If we quickly look back at the top 15 paths that drove the largest volume of conversions this will begin to make intuitive sense as well. Apart from their individual contribution Channel-3 appears in rows 7 & 10 and Channel-11 appears in rows 8, 11 & 12. This suggests that these touchpoints contribute both thourgh volume and interaction effects. Channel-8 is another contender but to a lower extent. Channel-3 and Channel-11 interact with Channel-2 which is by far the largest driver of conversions.
using DataFramesMeta
@chain dda_default.paths begin
@rtransform :pathCVR = :total_conversions/:total_null
first(15)
@rorderby -:pathCVR
end| Row | path | total_conversions | total_null | pathCVR |
|---|---|---|---|---|
| String | Int64 | Int64 | Float64 | |
| 1 | Channel-3>Channel-2 | 130 | 99807 | 0.00130251 |
| 2 | Channel-2>Channel-11>Channel-2 | 91 | 72236 | 0.00125976 |
| 3 | Channel-2 | 2454 | 1969810 | 0.00124581 |
| 4 | Channel-2>Channel-8 | 61 | 55924 | 0.00109077 |
| 5 | Channel-2>Channel-11 | 163 | 158754 | 0.00102675 |
| 6 | Channel-11>Channel-2 | 89 | 89204 | 0.000997713 |
| 7 | Channel-11 | 182 | 197482 | 0.000921603 |
| 8 | Channel-7>Channel-8 | 66 | 72439 | 0.000911111 |
| 9 | Channel-8 | 463 | 522362 | 0.000886359 |
| 10 | Channel-3 | 356 | 426183 | 0.000835322 |
| 11 | Channel-2>Channel-3 | 167 | 202970 | 0.000822782 |
| 12 | Channel-7 | 491 | 698382 | 0.000703054 |
| 13 | Channel-8>Channel-7 | 55 | 98312 | 0.000559443 |
| 14 | Channel-4 | 161 | 321348 | 0.000501014 |
| 15 | Channel-6 | 694 | 1901213 | 0.00036503 |
You can also see that among the 15 most common paths, paths with an interaction tend to display a higher path level conversion rate (CVR).
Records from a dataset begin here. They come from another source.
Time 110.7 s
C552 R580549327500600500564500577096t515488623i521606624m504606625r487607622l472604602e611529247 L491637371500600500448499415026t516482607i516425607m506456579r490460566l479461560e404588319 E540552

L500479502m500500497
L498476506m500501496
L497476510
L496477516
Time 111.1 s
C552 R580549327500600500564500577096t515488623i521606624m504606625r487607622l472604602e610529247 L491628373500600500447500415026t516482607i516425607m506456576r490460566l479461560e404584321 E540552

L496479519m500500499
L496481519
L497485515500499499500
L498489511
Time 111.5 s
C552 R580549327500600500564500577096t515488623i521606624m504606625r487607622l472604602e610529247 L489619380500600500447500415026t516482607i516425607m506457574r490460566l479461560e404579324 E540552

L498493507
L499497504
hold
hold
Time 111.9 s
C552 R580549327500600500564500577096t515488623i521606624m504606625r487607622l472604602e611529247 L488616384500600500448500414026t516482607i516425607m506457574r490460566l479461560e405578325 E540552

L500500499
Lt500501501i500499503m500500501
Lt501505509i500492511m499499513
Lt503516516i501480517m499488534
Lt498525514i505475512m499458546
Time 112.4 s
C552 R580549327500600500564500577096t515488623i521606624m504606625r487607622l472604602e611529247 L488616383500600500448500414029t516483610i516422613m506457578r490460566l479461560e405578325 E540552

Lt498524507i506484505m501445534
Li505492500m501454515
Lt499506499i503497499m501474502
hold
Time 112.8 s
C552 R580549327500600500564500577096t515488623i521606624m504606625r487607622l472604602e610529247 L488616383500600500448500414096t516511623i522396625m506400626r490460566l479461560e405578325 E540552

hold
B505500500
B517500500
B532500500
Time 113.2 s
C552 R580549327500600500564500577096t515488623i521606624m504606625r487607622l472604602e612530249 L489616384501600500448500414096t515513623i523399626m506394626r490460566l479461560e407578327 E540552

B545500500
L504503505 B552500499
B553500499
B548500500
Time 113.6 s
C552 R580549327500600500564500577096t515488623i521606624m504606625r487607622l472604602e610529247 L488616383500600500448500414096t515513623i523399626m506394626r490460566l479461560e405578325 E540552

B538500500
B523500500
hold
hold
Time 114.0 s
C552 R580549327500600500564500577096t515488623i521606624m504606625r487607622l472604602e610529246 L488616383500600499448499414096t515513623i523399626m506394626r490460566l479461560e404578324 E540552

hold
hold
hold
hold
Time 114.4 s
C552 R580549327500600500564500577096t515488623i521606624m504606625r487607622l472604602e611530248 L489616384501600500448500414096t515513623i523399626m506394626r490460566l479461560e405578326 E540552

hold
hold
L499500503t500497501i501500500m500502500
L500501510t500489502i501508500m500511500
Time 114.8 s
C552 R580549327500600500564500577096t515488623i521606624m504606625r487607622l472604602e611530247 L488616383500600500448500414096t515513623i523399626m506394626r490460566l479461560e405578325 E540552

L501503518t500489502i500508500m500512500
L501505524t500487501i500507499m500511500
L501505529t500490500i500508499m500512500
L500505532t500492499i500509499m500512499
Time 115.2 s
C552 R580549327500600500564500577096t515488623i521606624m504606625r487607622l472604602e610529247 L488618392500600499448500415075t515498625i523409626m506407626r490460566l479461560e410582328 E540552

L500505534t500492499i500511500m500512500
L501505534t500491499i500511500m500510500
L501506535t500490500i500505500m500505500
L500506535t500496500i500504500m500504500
This further validates our ability to capture such interaction effects with the markov attribution model.
To further compare a attribution models that we have in out results table we can look at the relative conversion rates (RCR) for each touchpoint/channel included in the data. To compute a channel CVR we need reach, however for the RCR we only need to compare the conversion volumes since the level of reach is constant.

Looking at the RCRs is one way to gauge the strength of the interaction effect that a given touchpoint carries. The visual supports the discussion above and clearly indicates that Channel-11 is doing more work to drive a conversion behind the scene.
Of course attributing volume properly is just the first step. Optimizing media campaigns is not so simple and we would need to further evaluate cost, the value of a conversion as well as our ability to scale a channel given available inventory. Other exogenous factors such as seasonality, competitive environment, the state of the economy, also all come into play.